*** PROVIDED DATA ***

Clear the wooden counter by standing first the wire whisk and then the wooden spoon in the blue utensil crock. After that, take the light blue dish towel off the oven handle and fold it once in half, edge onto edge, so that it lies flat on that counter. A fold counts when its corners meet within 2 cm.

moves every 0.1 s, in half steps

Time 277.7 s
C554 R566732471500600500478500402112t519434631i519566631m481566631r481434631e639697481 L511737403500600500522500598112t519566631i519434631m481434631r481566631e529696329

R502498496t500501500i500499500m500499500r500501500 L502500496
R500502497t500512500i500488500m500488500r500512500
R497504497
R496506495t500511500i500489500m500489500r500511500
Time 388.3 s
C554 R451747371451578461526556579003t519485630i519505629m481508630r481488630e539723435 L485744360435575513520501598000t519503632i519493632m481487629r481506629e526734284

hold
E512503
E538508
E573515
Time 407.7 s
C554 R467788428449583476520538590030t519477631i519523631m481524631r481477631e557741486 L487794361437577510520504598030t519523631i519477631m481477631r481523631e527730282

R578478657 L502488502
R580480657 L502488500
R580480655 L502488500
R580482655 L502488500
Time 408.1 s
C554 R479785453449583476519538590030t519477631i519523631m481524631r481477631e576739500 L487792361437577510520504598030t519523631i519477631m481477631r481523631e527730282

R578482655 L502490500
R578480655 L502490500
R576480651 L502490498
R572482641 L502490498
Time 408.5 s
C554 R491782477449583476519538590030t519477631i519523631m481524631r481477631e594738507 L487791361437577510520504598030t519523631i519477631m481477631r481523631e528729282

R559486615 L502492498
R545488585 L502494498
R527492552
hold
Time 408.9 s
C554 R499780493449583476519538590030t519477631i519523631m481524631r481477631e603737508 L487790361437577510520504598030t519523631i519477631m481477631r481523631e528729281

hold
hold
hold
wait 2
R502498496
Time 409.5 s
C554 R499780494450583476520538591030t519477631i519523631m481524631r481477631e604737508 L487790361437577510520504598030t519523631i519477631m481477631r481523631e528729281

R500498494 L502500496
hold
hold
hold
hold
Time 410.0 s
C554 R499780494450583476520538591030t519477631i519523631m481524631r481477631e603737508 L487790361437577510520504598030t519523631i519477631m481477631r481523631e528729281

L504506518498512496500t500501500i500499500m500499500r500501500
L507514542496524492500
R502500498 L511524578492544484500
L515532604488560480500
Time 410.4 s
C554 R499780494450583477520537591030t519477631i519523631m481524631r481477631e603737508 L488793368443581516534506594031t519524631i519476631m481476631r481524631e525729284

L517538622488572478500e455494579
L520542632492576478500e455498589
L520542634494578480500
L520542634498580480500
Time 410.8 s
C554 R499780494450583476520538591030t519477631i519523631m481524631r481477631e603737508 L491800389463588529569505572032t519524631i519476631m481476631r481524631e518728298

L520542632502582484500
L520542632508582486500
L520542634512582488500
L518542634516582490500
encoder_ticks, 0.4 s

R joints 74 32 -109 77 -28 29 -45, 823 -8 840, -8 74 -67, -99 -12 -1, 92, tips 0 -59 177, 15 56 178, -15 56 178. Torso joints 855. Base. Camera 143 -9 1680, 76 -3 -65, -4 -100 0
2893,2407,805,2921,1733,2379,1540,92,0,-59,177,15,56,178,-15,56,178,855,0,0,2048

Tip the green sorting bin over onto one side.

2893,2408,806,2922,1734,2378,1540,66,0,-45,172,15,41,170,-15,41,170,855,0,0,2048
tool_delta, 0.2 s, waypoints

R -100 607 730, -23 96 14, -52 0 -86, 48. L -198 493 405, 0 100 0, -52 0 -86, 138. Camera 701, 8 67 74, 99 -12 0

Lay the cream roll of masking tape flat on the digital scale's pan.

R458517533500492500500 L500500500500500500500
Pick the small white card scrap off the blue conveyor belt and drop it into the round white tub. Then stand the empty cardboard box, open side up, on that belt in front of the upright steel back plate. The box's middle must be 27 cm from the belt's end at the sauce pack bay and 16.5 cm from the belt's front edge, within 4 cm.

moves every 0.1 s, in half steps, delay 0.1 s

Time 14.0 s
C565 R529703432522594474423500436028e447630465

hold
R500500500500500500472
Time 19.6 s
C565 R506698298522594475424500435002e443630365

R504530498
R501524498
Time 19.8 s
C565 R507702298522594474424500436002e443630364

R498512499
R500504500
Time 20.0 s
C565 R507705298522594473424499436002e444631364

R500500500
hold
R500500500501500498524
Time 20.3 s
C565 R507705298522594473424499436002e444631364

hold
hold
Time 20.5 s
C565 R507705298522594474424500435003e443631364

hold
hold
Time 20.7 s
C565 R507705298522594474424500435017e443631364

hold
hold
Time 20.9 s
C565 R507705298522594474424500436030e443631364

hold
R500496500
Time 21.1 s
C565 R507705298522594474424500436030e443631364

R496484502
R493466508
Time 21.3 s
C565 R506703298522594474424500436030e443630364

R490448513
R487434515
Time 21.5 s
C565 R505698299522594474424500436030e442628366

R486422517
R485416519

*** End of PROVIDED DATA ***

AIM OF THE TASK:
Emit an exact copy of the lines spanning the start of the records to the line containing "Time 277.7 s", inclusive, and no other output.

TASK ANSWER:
Clear the wooden counter by standing first the wire whisk and then the wooden spoon in the blue utensil crock. After that, take the light blue dish towel off the oven handle and fold it once in half, edge onto edge, so that it lies flat on that counter. A fold counts when its corners meet within 2 cm.

moves every 0.1 s, in half steps

Time 277.7 s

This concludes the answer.